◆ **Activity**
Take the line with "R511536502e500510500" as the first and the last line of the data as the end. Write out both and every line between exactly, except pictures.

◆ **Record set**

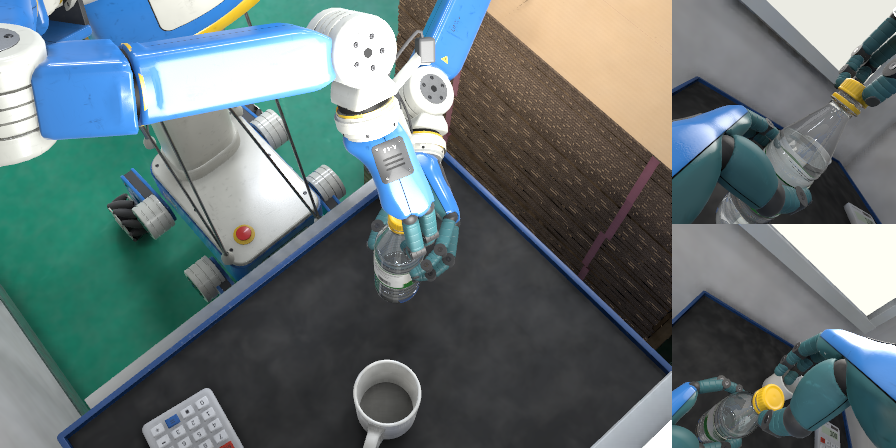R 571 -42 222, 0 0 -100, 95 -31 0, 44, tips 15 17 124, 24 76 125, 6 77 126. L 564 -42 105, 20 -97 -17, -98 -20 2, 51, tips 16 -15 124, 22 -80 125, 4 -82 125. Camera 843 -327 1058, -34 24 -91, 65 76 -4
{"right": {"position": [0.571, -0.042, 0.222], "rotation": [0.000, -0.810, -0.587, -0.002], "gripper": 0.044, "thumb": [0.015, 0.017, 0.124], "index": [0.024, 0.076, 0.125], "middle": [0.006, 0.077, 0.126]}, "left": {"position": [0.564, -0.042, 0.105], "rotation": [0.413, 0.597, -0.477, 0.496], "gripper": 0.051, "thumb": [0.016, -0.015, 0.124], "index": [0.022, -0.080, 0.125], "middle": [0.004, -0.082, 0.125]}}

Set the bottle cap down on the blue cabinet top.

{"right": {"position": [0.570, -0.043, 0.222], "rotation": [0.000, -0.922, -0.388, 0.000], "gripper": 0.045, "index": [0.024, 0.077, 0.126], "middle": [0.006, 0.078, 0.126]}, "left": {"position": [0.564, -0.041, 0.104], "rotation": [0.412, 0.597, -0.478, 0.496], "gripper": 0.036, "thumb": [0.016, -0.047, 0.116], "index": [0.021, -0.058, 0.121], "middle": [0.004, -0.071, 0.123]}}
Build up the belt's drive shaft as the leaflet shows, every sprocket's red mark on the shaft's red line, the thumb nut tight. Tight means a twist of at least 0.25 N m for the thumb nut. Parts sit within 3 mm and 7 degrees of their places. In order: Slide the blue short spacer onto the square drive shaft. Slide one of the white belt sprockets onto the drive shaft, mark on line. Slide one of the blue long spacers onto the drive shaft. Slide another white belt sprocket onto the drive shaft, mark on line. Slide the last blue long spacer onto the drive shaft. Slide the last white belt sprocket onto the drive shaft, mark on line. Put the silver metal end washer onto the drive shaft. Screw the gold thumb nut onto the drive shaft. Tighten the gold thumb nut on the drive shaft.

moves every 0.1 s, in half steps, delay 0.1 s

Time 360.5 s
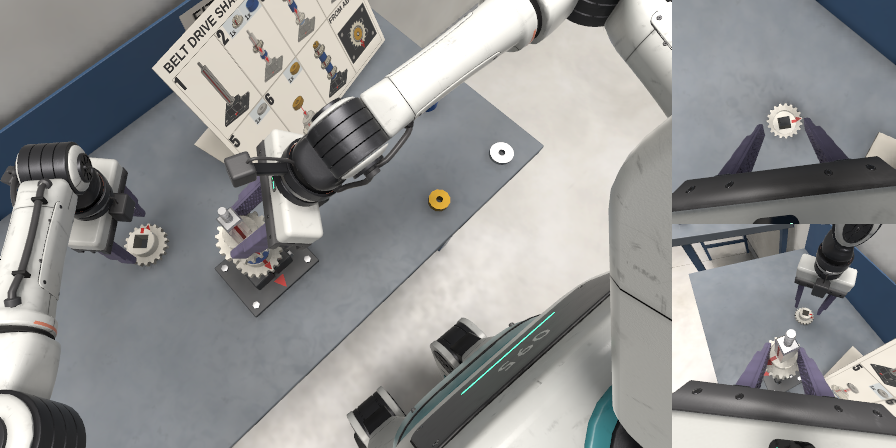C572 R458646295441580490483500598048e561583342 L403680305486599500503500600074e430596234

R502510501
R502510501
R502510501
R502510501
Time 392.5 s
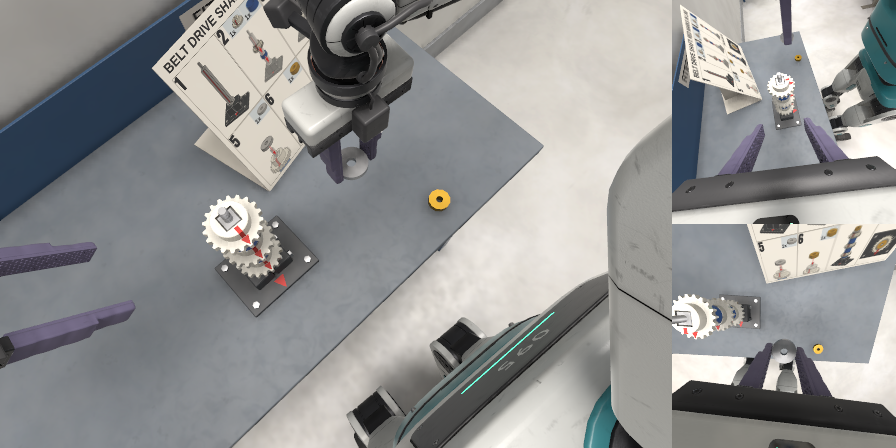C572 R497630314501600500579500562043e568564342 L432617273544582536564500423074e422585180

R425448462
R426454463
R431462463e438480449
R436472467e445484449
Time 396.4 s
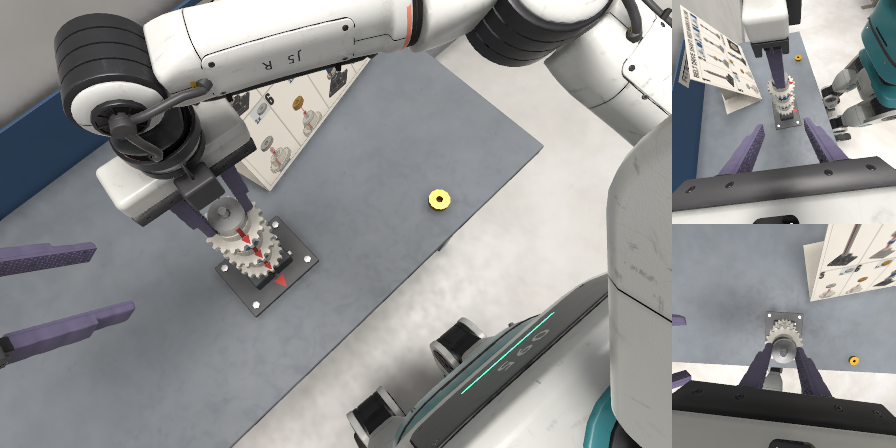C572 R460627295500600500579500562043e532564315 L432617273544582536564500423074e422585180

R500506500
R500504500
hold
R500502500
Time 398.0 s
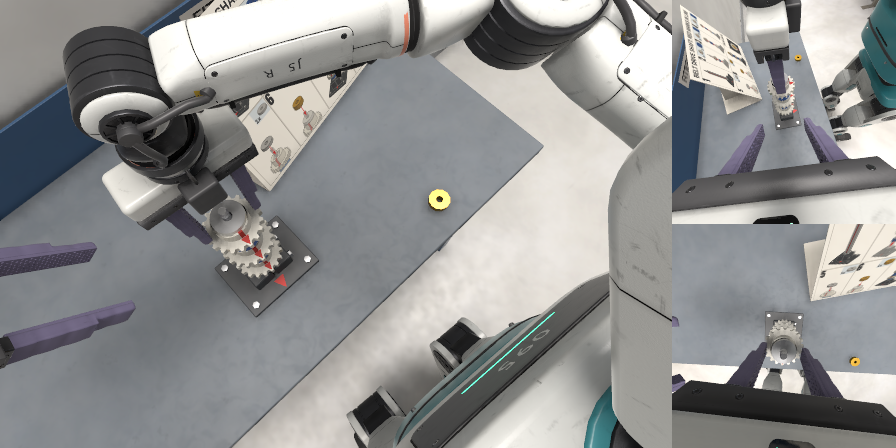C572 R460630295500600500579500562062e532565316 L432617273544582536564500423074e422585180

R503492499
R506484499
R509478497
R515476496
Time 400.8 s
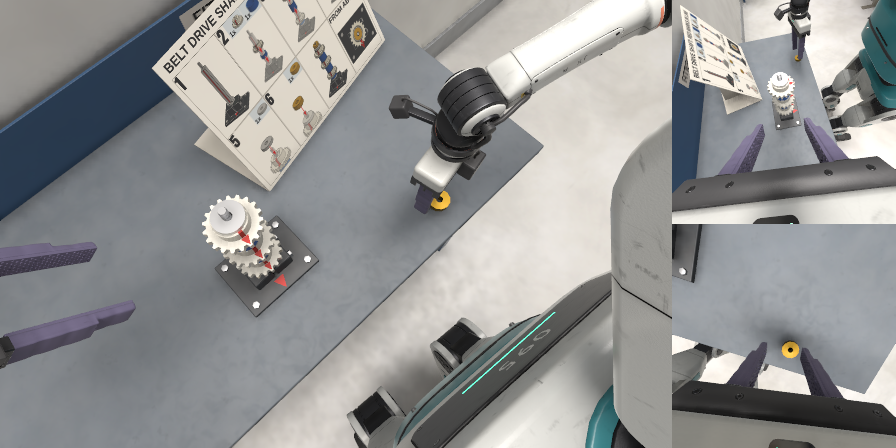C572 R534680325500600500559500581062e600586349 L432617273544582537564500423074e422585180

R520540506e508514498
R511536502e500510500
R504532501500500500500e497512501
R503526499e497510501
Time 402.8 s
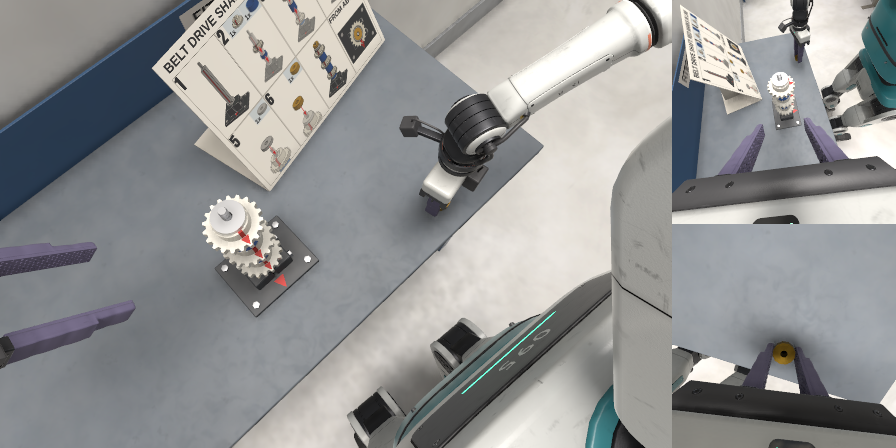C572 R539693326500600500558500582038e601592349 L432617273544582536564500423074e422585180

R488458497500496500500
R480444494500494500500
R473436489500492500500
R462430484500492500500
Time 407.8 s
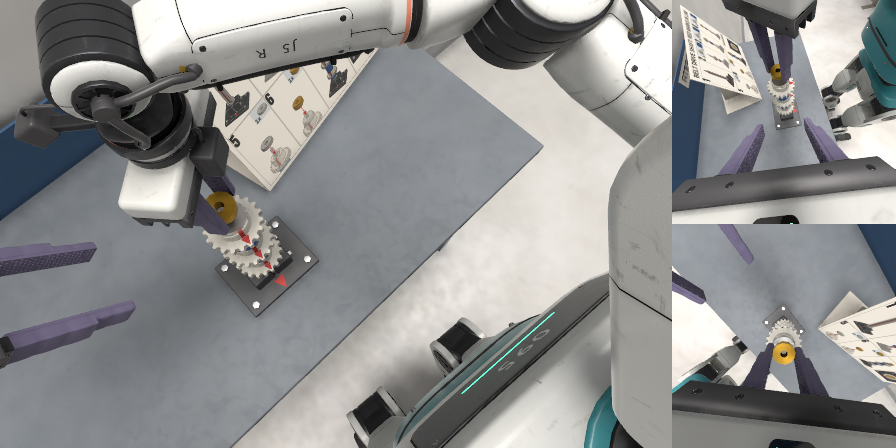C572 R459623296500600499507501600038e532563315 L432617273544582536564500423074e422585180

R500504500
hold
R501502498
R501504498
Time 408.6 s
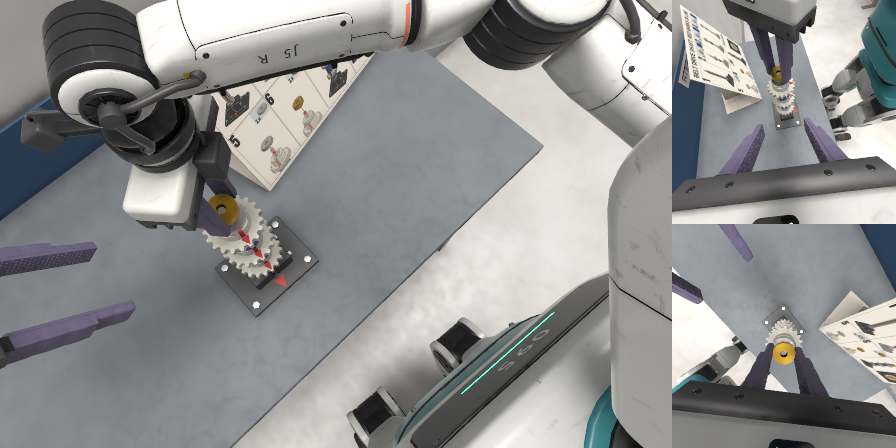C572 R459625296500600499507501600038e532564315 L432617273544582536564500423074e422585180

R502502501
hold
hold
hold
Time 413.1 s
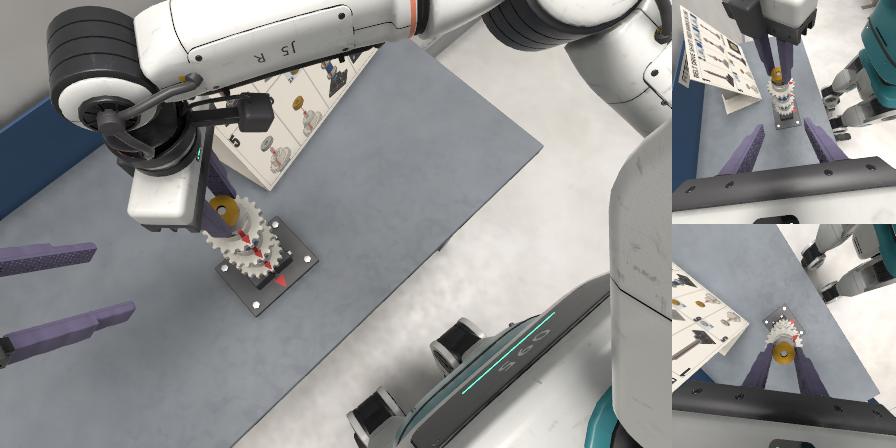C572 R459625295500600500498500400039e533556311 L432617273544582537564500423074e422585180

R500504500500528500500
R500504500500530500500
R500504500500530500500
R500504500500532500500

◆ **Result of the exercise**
R511536502e500510500
R504532501500500500500e497512501
R503526499e497510501
Time 402.8 s
C572 R539693326500600500558500582038e601592349 L432617273544582536564500423074e422585180

R488458497500496500500
R480444494500494500500
R473436489500492500500
R462430484500492500500
Time 407.8 s
C572 R459623296500600499507501600038e532563315 L432617273544582536564500423074e422585180

R500504500
hold
R501502498
R501504498
Time 408.6 s
C572 R459625296500600499507501600038e532564315 L432617273544582536564500423074e422585180

R502502501
hold
hold
hold
Time 413.1 s
C572 R459625295500600500498500400039e533556311 L432617273544582537564500423074e422585180

R500504500500528500500
R500504500500530500500
R500504500500530500500
R500504500500532500500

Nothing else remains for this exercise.